Inflation remained high in June: CPI report live updates

Prices in June rose 9.1 percent from a year earlier, the fastest pace since 1981, as rising gas prices, rising rents and inflated grocery bills pushed up the cost of everyday life for American families. The recovery in prices was broad and faster than expected, which caused the Federal Reserve to dictate problems.

Index inflation, including food and gas, may slow in July data because prices at the pump have moderated in recent weeks. The national average cost of a gallon of unleaded gas peaked at about $5 last month. This week, it was about $4.65.

But gas prices are volatile and could rise again. The report contained unwelcome news beyond the headline. The core inflation index which strips out food and fuel prices – giving a sense of the underlying inflation trends – remains high and came in faster than economists had expected. The core index rose 5.9 percent in the year to June, barely slowing from 6 percent in the previous report. The underlying measure actually rose 0.7 percent from May to June, more than the previous monthly increase and bad news for central bankers.

The global economy has been hit by a series of non-stop shocks since the coronavirus pandemic began. Factory closures and shipping shortages disrupted supply chains, a shortage of workers made it difficult for airlines to fly to capacity and hotels to rent rooms, and the Russian invasion of Ukraine disrupted oil and gas supplies. Economists have spent more than a year struggling to predict how and when inflation will stabilize again.

Jerome H. said: “We now have a better understanding of how little we understand inflation,” Powell, Fed Chairman, said at a recent session in Sintra, Portugal.

The Federal Reserve, tasked with maintaining price stability and steering the economy toward full employment, is no longer waiting for normalcy to return. Central bankers worry that with persistently high inflation and stubbornness, consumers and businesses can get used to it.

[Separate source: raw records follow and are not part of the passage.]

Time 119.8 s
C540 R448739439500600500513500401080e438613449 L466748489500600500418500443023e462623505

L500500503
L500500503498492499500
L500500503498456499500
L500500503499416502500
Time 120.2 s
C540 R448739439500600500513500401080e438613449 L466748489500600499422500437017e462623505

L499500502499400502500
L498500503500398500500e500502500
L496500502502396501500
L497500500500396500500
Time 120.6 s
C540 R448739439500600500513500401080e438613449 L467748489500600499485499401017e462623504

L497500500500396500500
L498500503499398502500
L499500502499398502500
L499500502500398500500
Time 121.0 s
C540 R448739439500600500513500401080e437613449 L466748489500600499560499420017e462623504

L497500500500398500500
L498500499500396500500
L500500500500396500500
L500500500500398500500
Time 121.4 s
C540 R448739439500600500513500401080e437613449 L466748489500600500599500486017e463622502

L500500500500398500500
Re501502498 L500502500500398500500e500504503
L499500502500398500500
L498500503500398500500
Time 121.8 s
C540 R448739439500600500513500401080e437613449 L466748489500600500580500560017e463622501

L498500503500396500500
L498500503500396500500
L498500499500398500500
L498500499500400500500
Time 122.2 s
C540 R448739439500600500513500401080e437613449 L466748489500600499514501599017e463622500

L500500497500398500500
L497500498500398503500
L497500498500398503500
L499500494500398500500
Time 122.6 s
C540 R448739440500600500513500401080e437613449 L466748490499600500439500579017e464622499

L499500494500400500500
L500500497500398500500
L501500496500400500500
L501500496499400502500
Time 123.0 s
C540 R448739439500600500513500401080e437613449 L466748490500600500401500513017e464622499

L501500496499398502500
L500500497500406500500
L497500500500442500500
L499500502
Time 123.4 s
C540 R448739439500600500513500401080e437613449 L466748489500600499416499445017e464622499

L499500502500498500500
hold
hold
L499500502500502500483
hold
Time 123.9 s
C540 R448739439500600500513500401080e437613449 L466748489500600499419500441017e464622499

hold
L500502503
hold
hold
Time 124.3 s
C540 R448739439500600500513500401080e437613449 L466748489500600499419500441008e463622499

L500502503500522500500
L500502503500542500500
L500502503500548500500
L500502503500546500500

If people start demanding higher wages in anticipation of higher prices — negotiating cost-of-living adjustments of 6 or 7 percent, for example, instead of the typical 2 to 3 percent — companies could try to pass inflated labor costs to the side of customers by raising the prices. This could perpetuate rapid inflation, making eliminating the Federal Reserve even more difficult.

Given the threat, the central bank escalated its attack on inflation. The Fed raised interest rates for the first time from nearly zero in March, by a quarter point, in an effort to raise expensive money to borrow and slow consumer demand. In May, it raised interest rates by half a point, and last month it raised them by 0.75 percentage points.

Many central bankers have been clear that they want another 0.75 point increase in July, and that they hope to raise interest rates to nearly 3.5 percent by the end of the year. They can achieve this by raising interest rates by half a point in September and by a quarter point in both November and December.

The question is whether the data will allow the Fed to slow down.

There are some signs of hope. Retail prices could slow further as stores like Target try to sell off bloated stocks. GasBuddy’s Patrick de Haan said gas prices may continue to fall, especially if there is any de-escalation in Ukraine.

However, the gas forecast is clouded by the possibility that hurricane season could upend the show.

“It can be reversed – I don’t want to say the coast is clear yet,” Mr. de Haan said.

Geopolitics is another potential wild card: White House officials have expressed concern that a new round of European sanctions aimed at curbing the flow of Russian oil by the end of the year could send global energy prices up again, and they are trying to offset that risk.

Other upward pressures on inflation persist. Rents make up a large part of family budgets and are increasing rapidly, for example.

Economists at Goldman Sachs expect monthly readings of the core CPI – the measure that detects core inflation pressure – to “remain strong in late summer” and recover in the early fall before slowing towards the end of the year.